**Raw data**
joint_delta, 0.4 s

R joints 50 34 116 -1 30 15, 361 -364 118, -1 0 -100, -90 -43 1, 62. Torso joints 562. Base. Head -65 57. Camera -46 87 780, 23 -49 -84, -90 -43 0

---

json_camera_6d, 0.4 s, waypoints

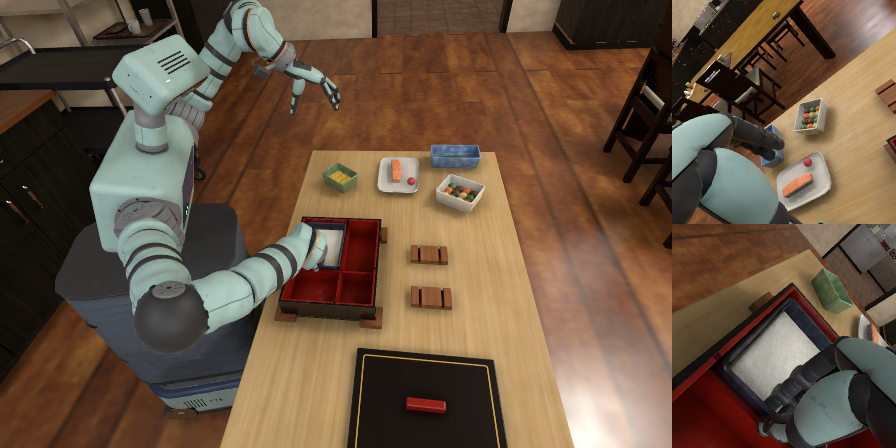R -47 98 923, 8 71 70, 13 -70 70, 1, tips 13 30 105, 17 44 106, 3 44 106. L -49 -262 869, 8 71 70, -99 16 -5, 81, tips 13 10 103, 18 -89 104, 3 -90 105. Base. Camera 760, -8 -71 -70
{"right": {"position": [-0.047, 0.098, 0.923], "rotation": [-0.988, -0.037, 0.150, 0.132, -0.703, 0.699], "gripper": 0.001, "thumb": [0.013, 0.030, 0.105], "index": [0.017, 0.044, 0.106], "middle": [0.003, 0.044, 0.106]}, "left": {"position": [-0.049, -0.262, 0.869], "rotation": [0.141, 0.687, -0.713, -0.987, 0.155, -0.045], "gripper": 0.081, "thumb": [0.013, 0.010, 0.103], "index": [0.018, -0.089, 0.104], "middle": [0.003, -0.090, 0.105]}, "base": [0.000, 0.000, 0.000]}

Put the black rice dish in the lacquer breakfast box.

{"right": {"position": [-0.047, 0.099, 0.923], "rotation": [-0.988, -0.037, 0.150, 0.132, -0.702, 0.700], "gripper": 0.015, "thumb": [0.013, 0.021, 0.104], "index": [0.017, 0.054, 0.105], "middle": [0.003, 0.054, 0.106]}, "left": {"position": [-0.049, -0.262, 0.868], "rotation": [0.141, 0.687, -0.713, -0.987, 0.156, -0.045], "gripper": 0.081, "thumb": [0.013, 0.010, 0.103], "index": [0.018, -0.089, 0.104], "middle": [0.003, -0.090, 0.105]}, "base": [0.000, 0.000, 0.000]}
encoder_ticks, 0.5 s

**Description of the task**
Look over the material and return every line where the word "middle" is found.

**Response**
{"right": {"position": [-0.047, 0.098, 0.923], "rotation": [-0.988, -0.037, 0.150, 0.132, -0.703, 0.699], "gripper": 0.001, "thumb": [0.013, 0.030, 0.105], "index": [0.017, 0.044, 0.106], "middle": [0.003, 0.044, 0.106]}, "left": {"position": [-0.049, -0.262, 0.869], "rotation": [0.141, 0.687, -0.713, -0.987, 0.155, -0.045], "gripper": 0.081, "thumb": [0.013, 0.010, 0.103], "index": [0.018, -0.089, 0.104], "middle": [0.003, -0.090, 0.105]}, "base": [0.000, 0.000, 0.000]}
{"right": {"position": [-0.047, 0.099, 0.923], "rotation": [-0.988, -0.037, 0.150, 0.132, -0.702, 0.700], "gripper": 0.015, "thumb": [0.013, 0.021, 0.104], "index": [0.017, 0.054, 0.105], "middle": [0.003, 0.054, 0.106]}, "left": {"position": [-0.049, -0.262, 0.868], "rotation": [0.141, 0.687, -0.713, -0.987, 0.156, -0.045], "gripper": 0.081, "thumb": [0.013, 0.010, 0.103], "index": [0.018, -0.089, 0.104], "middle": [0.003, -0.090, 0.105]}, "base": [0.000, 0.000, 0.000]}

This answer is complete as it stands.